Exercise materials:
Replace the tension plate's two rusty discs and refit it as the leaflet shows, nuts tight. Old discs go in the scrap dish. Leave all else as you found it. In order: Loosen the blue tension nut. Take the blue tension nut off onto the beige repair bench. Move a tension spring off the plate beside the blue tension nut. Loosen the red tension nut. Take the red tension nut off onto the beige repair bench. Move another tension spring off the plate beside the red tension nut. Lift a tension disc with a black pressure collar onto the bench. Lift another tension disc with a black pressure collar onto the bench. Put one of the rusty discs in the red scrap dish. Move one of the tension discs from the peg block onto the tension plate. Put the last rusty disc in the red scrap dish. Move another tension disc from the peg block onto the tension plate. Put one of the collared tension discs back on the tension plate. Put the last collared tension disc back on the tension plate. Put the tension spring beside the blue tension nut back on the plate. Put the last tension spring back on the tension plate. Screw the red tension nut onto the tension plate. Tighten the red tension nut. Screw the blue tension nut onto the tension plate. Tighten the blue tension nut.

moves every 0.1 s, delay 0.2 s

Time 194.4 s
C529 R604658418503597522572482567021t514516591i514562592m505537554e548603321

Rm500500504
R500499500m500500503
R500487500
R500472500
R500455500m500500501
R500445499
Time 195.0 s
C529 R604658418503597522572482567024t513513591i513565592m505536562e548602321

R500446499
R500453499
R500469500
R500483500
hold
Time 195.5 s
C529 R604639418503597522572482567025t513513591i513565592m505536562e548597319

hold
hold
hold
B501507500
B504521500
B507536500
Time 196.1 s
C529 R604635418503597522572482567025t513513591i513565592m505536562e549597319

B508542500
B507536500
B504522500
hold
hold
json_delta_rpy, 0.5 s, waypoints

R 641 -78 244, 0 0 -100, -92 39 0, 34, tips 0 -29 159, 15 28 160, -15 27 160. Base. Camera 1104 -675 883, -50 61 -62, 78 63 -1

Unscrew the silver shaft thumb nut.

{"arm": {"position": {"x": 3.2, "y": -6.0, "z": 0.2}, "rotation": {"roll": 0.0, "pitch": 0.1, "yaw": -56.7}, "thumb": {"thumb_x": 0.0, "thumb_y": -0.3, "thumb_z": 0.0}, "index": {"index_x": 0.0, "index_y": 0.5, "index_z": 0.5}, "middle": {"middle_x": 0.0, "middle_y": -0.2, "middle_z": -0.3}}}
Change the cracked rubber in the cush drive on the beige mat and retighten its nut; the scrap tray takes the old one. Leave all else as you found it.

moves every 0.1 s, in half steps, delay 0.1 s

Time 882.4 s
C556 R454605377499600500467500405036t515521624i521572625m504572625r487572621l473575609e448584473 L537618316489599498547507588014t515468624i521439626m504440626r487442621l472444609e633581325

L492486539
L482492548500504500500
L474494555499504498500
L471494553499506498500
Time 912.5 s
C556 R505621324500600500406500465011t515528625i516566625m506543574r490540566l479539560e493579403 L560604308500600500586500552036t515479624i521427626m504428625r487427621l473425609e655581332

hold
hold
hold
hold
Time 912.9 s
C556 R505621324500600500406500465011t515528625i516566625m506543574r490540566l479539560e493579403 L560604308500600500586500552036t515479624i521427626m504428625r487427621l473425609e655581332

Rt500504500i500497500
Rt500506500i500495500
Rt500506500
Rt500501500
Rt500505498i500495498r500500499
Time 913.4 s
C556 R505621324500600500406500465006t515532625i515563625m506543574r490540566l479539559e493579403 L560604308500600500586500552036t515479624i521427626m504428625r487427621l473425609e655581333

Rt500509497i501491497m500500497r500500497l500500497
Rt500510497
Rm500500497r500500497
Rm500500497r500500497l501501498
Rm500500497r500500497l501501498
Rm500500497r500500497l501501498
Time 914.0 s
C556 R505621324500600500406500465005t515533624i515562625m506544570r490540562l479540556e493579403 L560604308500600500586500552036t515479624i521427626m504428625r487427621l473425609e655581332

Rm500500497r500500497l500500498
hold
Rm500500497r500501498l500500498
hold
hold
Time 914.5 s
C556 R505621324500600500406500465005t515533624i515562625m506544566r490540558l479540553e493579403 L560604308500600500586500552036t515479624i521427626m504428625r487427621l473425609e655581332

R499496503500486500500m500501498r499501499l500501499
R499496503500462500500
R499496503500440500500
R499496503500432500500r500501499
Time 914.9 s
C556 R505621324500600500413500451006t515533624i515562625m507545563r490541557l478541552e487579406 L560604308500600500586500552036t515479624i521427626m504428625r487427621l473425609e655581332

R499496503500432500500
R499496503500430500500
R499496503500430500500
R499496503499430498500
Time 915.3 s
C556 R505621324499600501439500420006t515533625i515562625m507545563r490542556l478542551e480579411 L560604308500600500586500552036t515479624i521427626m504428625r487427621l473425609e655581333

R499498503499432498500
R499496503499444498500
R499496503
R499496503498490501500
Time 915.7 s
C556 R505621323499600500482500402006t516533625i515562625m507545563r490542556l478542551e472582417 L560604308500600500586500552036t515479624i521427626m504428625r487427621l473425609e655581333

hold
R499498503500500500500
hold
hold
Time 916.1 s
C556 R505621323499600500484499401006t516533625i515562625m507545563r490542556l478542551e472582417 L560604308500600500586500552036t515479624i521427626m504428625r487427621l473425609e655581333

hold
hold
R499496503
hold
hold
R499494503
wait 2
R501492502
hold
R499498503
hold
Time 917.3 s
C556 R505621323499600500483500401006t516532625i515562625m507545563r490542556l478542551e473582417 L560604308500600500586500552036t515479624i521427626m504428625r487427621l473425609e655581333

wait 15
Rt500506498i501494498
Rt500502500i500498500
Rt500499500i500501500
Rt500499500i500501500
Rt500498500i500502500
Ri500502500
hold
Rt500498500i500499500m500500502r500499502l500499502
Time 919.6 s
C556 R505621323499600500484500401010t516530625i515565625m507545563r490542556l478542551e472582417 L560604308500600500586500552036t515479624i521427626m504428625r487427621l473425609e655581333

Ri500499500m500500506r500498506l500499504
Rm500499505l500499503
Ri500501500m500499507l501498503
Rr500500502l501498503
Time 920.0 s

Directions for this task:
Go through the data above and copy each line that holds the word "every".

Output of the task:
moves every 0.1 s, delay 0.2 s
moves every 0.1 s, in half steps, delay 0.1 s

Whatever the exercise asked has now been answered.